Embedded Within Each Stone

Embedded Within Each Stone (Henriette Weitzen, Muhlenberg College, Hasbara Fellow)

My time on Hasbara Fellowships allowed me to introspect and consider what it is about Israel that possessed me to spend my winter break participating in an immersive Israel advocacy program. Throughout the advocacy program, we were encouraged to think about what in particular draws each of us to Israel and about our personal missions of Israel advocacy.

During this mindful journey, I thought a lot about the year I spent learning in Israel after high school. I studied at Midreshet Harova, in the Old City of Jerusalem. At first, it was quite difficult for me to adjust to being away from home, since it had been the first time I had been away from home on my own. In fact, it took me months of acclimating in order to finally feel comfortable and for the homesickness to subside. However, if it had not been Israel where I was away from my family, I am certain that it would have taken me even longer to feel comfortable; I find it hard to believe that I would ever feel truly “at home” in a place away from where I grew up – the only exception is Israel.

It was the Kotel that provided me with the most comfort. Embarking on my two-minute walk to the Kotel from my apartment in the Old City, I always felt a sense of comfort and tranquility.
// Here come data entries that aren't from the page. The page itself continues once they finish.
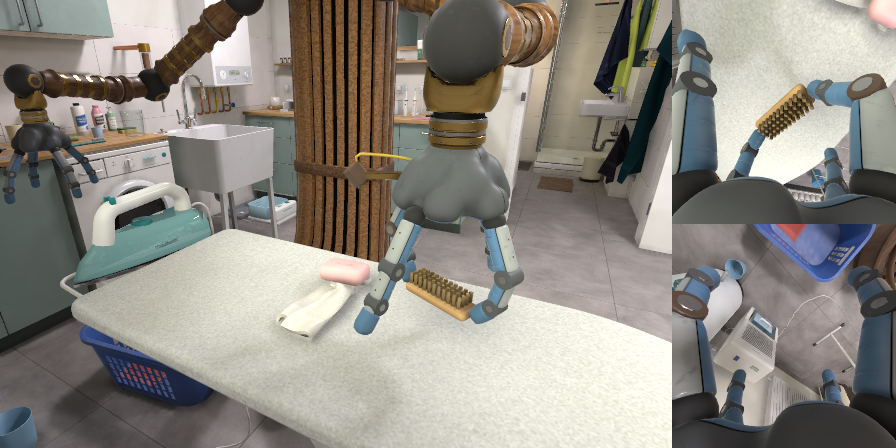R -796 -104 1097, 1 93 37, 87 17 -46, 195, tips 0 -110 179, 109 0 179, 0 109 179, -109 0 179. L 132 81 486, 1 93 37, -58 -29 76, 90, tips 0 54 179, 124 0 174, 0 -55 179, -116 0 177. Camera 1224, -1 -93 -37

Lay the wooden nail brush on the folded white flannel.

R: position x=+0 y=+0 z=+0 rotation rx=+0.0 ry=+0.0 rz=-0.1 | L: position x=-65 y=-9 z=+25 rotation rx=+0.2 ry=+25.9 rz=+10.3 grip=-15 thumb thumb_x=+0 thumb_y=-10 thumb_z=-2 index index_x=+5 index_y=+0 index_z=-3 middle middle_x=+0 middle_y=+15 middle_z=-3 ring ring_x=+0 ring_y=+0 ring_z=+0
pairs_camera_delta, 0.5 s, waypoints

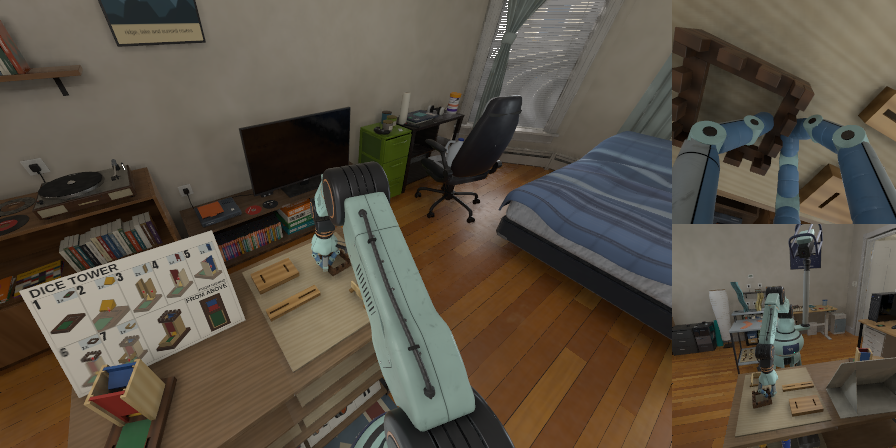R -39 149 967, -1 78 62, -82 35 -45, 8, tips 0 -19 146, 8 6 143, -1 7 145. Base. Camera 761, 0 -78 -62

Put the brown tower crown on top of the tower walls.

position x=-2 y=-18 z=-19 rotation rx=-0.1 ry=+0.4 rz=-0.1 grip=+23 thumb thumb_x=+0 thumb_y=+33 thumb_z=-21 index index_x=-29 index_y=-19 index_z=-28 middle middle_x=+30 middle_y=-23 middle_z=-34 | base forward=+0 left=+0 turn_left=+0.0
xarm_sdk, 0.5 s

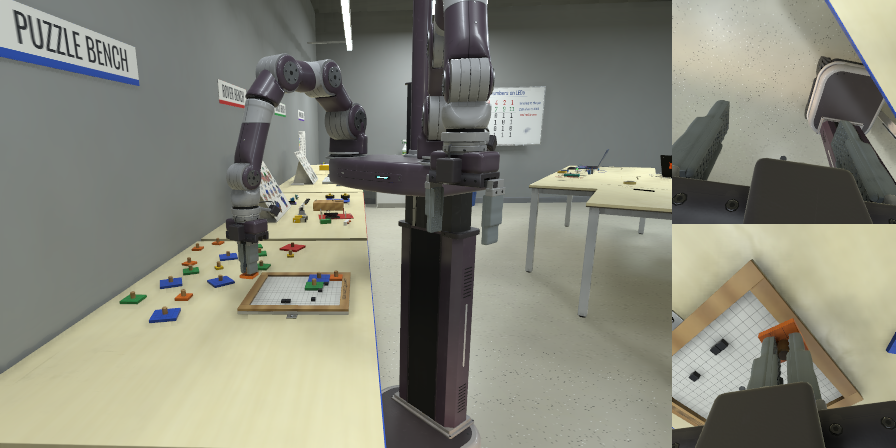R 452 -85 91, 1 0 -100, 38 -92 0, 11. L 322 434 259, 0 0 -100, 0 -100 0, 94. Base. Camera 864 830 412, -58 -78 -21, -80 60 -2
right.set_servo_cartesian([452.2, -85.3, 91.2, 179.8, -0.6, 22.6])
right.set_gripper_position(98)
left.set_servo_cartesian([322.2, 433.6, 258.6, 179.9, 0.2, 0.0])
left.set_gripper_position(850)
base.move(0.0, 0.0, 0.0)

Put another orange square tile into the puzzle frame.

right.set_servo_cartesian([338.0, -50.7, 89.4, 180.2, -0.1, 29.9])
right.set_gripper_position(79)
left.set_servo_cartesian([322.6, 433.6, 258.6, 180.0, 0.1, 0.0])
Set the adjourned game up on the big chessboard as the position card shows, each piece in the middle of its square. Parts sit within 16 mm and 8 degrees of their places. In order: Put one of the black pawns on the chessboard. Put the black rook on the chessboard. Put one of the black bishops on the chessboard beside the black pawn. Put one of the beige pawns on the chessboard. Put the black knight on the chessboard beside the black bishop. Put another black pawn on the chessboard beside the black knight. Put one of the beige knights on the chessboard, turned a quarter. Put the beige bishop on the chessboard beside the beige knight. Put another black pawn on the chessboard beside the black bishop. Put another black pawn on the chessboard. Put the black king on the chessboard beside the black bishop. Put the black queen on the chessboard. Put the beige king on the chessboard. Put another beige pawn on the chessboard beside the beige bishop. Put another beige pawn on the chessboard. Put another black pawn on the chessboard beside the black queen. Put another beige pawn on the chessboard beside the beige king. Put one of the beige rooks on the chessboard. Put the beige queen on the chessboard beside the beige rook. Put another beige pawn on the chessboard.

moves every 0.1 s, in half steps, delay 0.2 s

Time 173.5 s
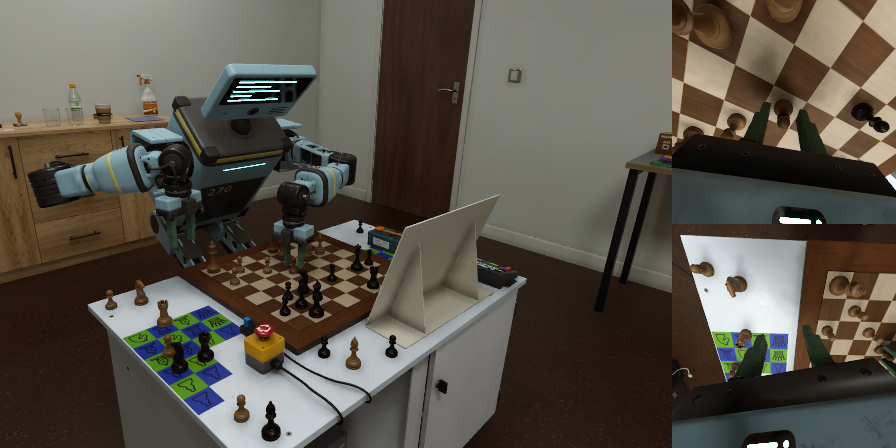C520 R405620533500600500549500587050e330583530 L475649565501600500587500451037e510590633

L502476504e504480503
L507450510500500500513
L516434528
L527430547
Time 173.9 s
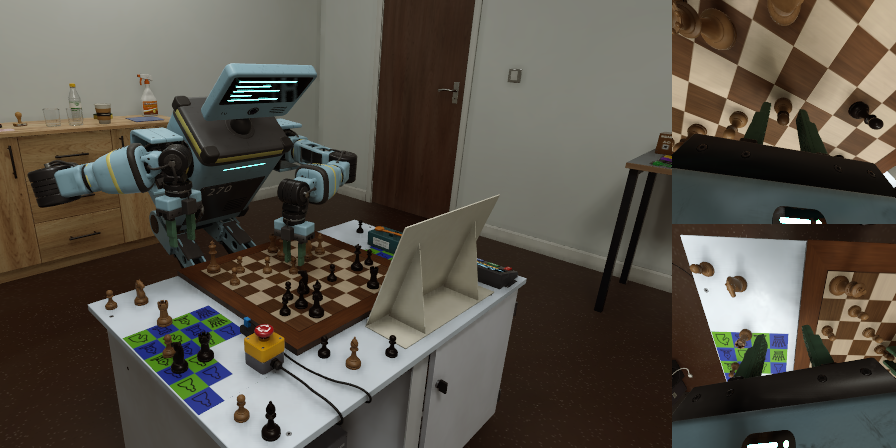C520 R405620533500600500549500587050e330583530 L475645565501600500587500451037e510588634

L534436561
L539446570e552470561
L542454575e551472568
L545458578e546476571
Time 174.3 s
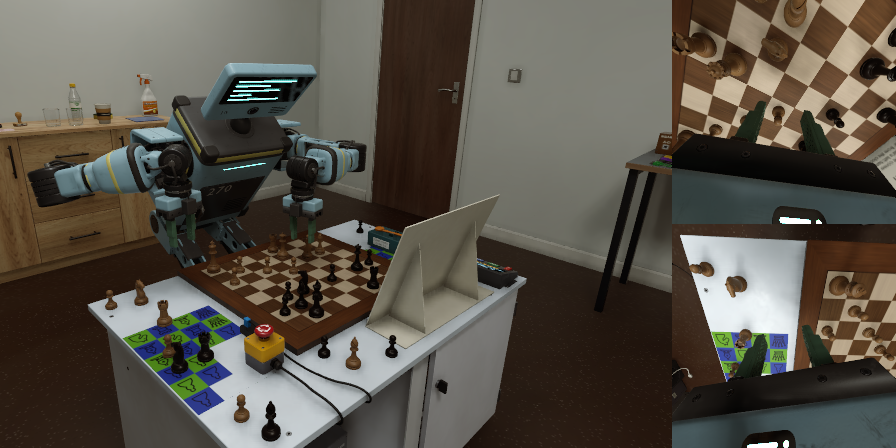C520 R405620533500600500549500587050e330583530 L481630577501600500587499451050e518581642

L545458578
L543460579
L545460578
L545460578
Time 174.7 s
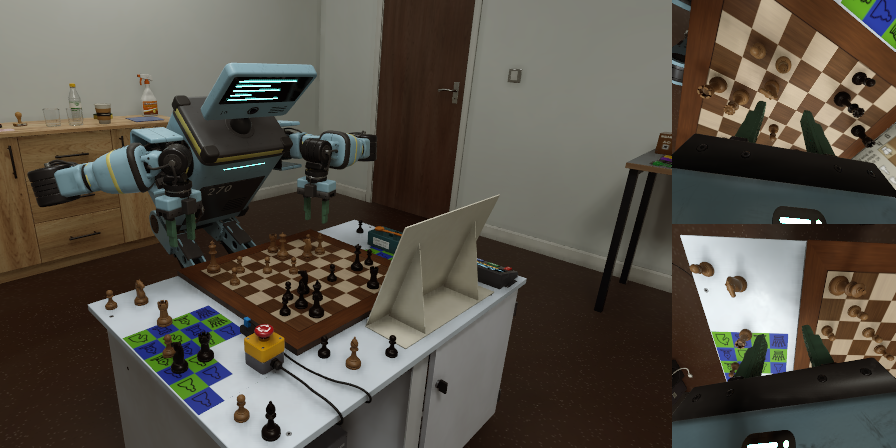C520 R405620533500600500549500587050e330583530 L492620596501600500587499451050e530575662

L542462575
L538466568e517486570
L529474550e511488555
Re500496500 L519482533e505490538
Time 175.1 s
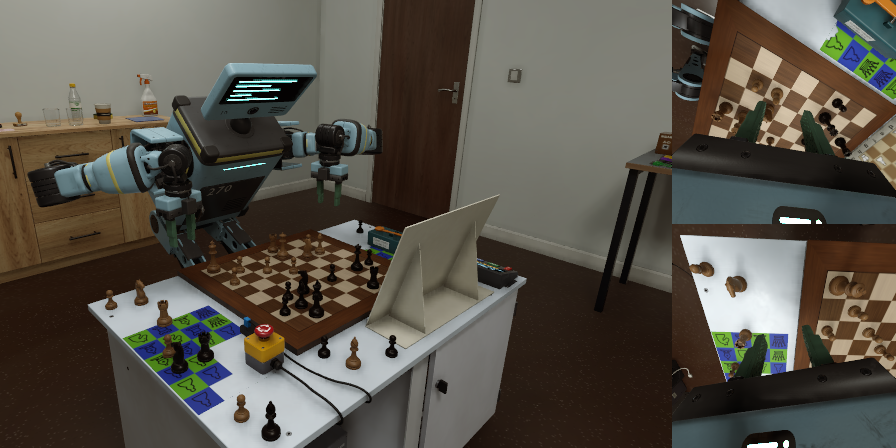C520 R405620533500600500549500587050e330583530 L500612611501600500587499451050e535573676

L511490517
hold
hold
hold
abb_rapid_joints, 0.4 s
My feelings of homesickness and worries always felt much less pressing when I faced the Wall. A wall that has withstood so much destruction, war and turmoil. A wall that is still standing. The magnitude of this wall, each time I went to see it, made my negative thoughts and worries seem so minuscule in the grand scheme of life.

Living in the Old City and having the surreal experience of davening maariv at the Kotel each night, instilled within me a newfound faith – to steal a phrase from maariv, אמונתך בלילות – allowing me to gain more appreciation for Israel and the comfort that the land of our people can imbue within me by simply being there. The comfort I found – amidst my internal struggle of feeling alone and missing my family – embedded within each stone of the land of Israel provided me with a home; this is why I need to advocate for Israel, and this is why I could not spend my winter break doing anything else. Israel is my home.